Simon gently deposited the cat upon the floor, then took Colin's hand and shook it. The cat, miffed, darted from the room on urgent business of its own.
Simon's grip was surprisingly strong, and Colin remembered again that the boy was already a professional pianist, with thousands of hours of practice behind that hearty grip. He'd glimpsed some of Alison's harpsichords across the hall when he'd come in, and wondered which of them Anstey had used for the Scarlatti he'd recorded.
"Professor MacLaren. I've heard so much about you from Dr. Margrave." Anstey's voice was low and strong, a
trained voice to go with the trained hands. "I've looked forward very much to this meeting."

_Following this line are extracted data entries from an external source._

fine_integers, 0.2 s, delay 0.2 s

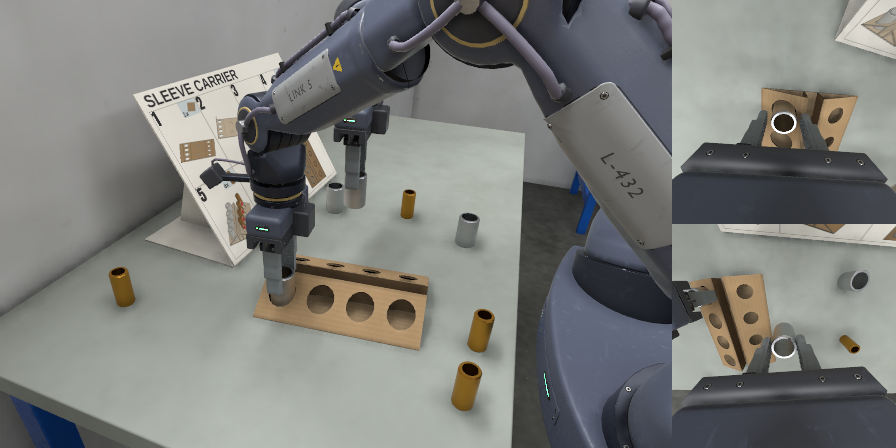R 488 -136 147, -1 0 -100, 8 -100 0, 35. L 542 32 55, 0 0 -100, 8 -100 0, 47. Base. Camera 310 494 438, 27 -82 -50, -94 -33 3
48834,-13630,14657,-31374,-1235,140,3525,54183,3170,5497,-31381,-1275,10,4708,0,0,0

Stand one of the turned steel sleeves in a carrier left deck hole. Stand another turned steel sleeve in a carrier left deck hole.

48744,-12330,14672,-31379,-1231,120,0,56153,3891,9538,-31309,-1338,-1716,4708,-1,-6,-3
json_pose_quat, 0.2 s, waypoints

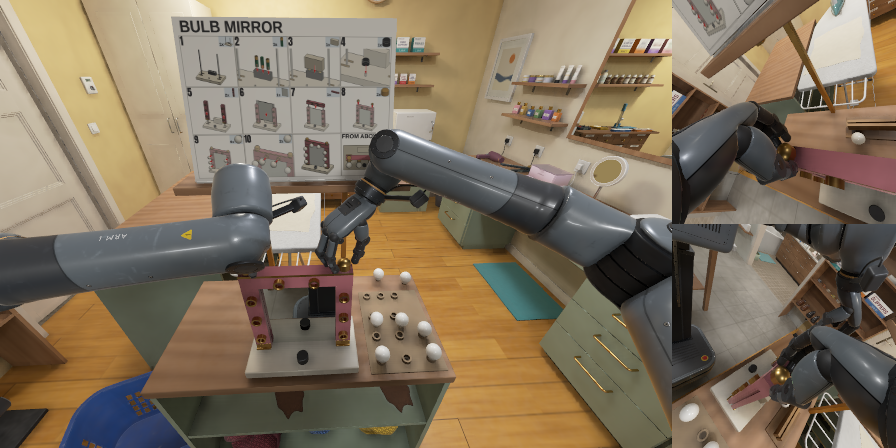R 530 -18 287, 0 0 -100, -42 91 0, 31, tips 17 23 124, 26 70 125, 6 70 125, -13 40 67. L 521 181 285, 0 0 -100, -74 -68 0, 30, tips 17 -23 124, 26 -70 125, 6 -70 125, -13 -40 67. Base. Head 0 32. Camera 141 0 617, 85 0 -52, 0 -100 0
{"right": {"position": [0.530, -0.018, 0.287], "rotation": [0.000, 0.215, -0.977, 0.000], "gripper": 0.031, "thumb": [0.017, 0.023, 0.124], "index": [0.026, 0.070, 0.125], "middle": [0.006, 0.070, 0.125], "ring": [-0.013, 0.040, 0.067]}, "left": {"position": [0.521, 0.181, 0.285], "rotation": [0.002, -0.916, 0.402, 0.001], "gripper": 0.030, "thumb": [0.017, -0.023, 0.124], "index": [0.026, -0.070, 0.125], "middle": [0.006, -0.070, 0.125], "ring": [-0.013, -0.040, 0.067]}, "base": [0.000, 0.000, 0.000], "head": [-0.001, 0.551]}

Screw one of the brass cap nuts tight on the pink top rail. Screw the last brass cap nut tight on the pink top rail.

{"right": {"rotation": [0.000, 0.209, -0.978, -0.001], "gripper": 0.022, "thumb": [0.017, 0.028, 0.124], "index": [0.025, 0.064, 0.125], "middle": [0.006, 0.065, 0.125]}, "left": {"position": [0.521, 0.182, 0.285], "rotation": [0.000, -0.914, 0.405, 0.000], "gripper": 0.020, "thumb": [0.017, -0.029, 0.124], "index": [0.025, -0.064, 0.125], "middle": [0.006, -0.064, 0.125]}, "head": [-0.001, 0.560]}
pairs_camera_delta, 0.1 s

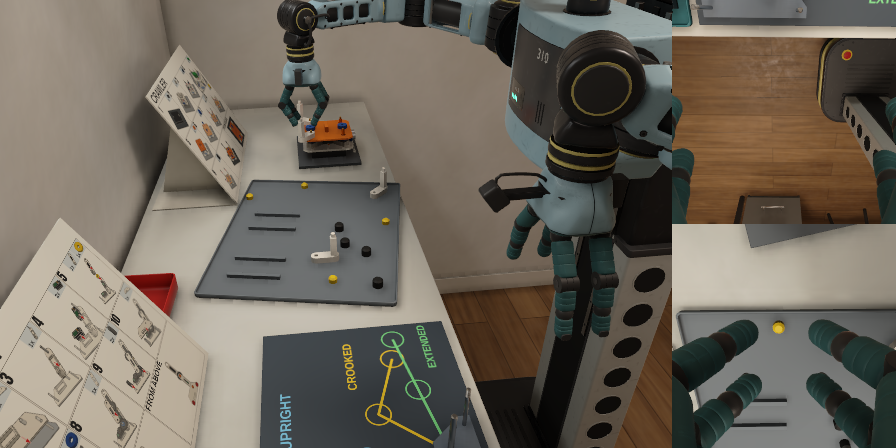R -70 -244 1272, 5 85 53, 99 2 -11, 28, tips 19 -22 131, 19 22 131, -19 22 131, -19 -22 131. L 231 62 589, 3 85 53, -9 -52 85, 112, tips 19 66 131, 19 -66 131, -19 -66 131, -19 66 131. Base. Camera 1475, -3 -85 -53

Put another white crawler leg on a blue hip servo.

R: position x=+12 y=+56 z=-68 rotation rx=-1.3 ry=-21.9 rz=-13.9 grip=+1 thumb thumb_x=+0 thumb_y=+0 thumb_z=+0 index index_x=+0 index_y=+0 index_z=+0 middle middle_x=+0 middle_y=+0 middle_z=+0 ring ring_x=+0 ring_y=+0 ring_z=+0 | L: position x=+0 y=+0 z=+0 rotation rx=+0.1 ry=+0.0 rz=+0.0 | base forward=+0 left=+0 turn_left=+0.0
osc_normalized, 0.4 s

"As have I," Colin said warmly.
"Let me leave you two gentlemen to get acquainted while I check on the progress of dinner and put this bottle in to chill," Alison said. "I'll have to change before we go out, but I'll be switched if I'm going to try cooking dinner in high heels. Simon, why don't you fix Colin a drink?" she added. "I'll be back in a jif."
Alison had sworn she intended to take him to hear something called "The Kingston Trio," at a nightclub with the improbable name of "The Hungry I" down in North Beach.
("As a psychologist, I find the name marvelously appropriate, Colin—the T—the ego—is always hungry. But you'll love the place; you'll see," Alison had said over the phone.)
"Is there anything I can do to help?" Colin asked automatically, but Alison only laughed. She disappeared through the sliding glass doors and left Colin alone with her young pupil.
"Would you like a glass of wine, Dr. MacLaren?" Anstey asked courteously. "There's Scotch, if you prefer; I'm not quite sure what Dr. Margrave has in her drinks cabinet."
"Wine's fine—and it's 'Mister,' not 'Doctor,' " Colin said. "I'm only a Doctor of Psychology, and I'm afraid I'm old-fashioned enough to feel that the title should be reserved for the medical profession."
"As you say, Professor," Simon said with a smile. He moved toward the low table set in front of the enormous picture window—one of Alison's renovations to the hilltop Victorian, Colin was sure—to pour a second glass from the bottle there on the silver tray. He crossed the room to hand it to Colin, then indicated one of the two armless Danish Modern couches upholstered in olive linen that occupied the room. The spare sculptural lines of the modern furniture harmonized well with the room's graceful Victorian proportions.